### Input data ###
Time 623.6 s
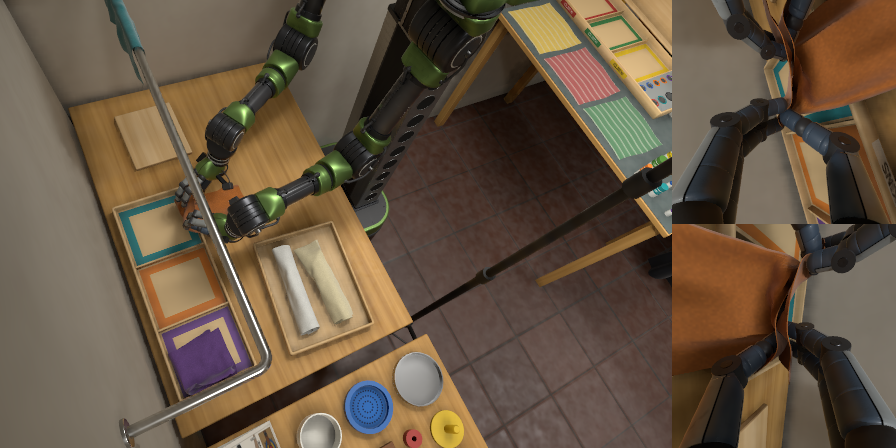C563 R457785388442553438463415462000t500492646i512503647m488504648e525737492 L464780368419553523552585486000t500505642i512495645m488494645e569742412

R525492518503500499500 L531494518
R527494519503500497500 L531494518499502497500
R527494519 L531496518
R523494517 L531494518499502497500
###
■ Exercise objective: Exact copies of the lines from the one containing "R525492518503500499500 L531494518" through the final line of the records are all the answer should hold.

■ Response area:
R525492518503500499500 L531494518
R527494519503500497500 L531494518499502497500
R527494519 L531496518
R523494517 L531494518499502497500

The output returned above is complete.